Dear Alan Kadin,
if what you have analysed is a profound truth, then the illusions you spoke of not only hide profound truths, but they also can reveal them. Therefore illusion seems to me the wrong term for a mind that is able to look behind the curtain. Indeed, there is no contradiction between a physical brain, hiding some irrelevant things according to Darwinian evolution and a brain revealing that this may be the case.
The question is whether what we call mind is an illusion, due to the reasons you gave in your essay and in the comments above. If the mind is an illusion, how can you be sure that your analysis meets reality. Because your analysis has no direct impact on your survival, and therefore must not necessarily meet reality. Surely, the illusion of consciousness may have been invented in the first place due to surival aspects of evolution and at present can be used to ponder about other things and imagine some possibilities. But if it was indeed invented in the first place without a causal role, how can it be now used to look behind the curtain? Wouldn't this 'look' not also be suspicious to be only an illusion? In your analysis, the real data processing is not done by the tip of the iceberg, how can you be sure that the results of your data processing meet reality? And if the real data processing isn't done by the tip of the iceberg, why has nature invented this tip of the iceberg, if it does not do anything other than believing in illusions?
If mind and brain are gradually different (mind associated with activity/energy, brain associated with matter/activity), it is no wonder that the brain can influence the mind and vice versa. But besides this, you write that intentionality is an illusion. I do not understand what the illusory part should be here. I assume you use the false term here and what you really mean is that, although a subject may feel intentions, they are products of a deterministically working brain and therefore illusions and no free choices. If the mind and with it intentionality are really illusions, why should nature have invented them? How does the illusion of intentionality makes a data processing task in a highly complex environment more rapid? Also i cannot see how the illusion of intentionality enhances adaptation to the environment. Why can't the whole machinery not work in the same manner and efficiency without consciousness? I mean, if consciousness is really the tip of the iceberg (surely in some sense it really is, because there also exists the unconcious realms), generated by the brain and the latter described as pure data processing, why does evolution then need an illusion that only accompanies a data processing device, without having some causal powers?

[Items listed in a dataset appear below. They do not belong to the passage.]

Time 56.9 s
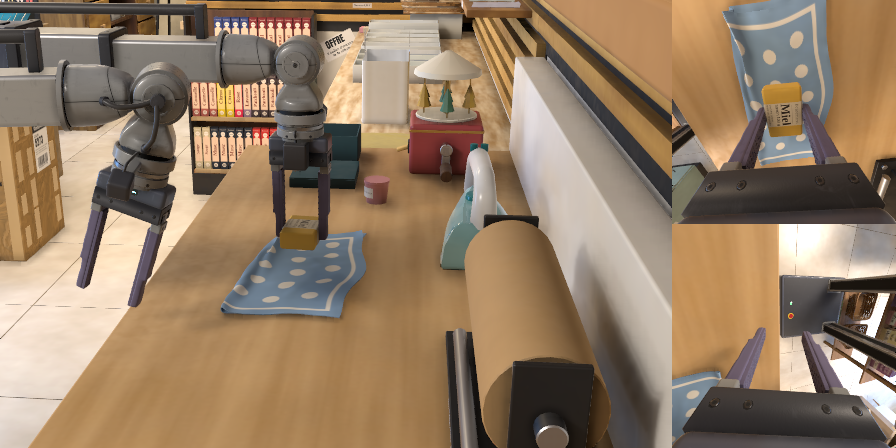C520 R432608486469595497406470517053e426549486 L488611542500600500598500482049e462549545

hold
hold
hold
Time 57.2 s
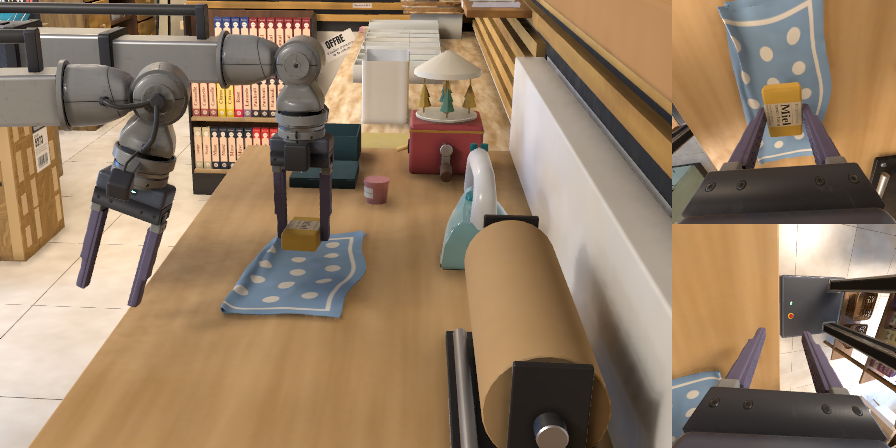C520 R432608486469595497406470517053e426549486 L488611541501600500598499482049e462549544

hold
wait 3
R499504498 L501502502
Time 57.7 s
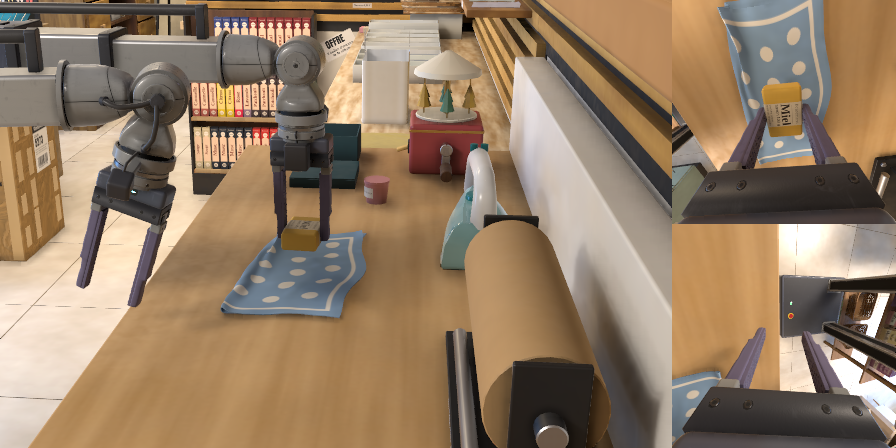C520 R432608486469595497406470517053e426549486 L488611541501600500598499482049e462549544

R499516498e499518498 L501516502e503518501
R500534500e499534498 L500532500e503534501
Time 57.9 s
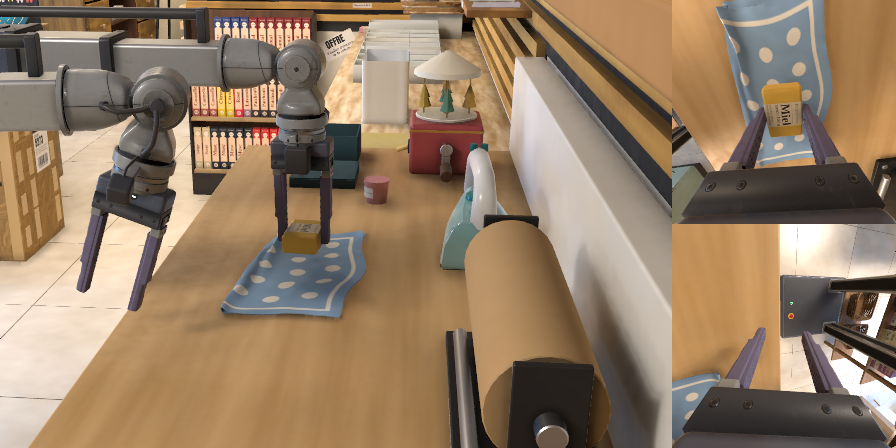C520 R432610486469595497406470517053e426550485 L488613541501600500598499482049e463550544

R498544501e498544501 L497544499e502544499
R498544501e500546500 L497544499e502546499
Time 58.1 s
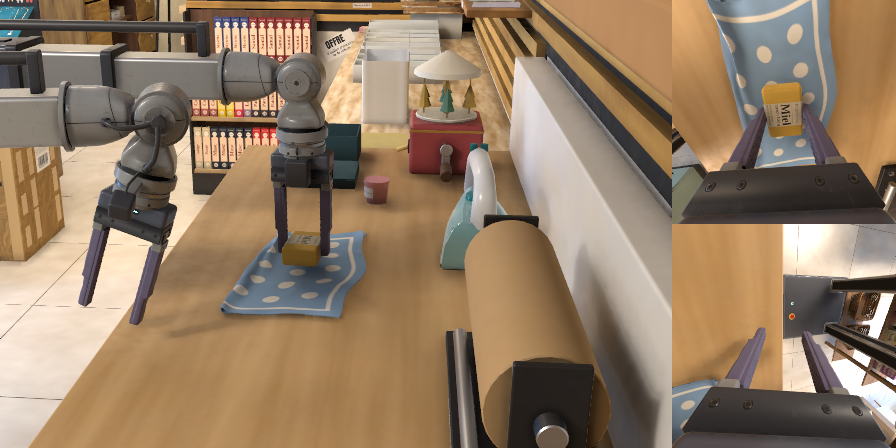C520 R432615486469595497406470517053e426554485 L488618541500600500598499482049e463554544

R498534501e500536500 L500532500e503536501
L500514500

Are you sure you do not overact with taking consciousness, human intelligence, intentions, wishes and aims just as data processing streams, generated by an exclusively only mechanistically operating machinery? I think your answer is no, and i wonder how artificial intelligence would answer the contest's questions. Mabe it would not attribute only the need for importance to the chairman, but also his need of having the illusion of control. Control illusions are indeed very widespread, but i think they have less to do with agency, but with fear. And it could well be that in an open world where there are many uncertainties and ambiguities, even scientists have an unconscious need for a unique worldview and choose the one which they consider most reliable. And what could be more reliable than a solid machinery with wheels, pumps, bars and levers about which we know how they work and what they can do and can't.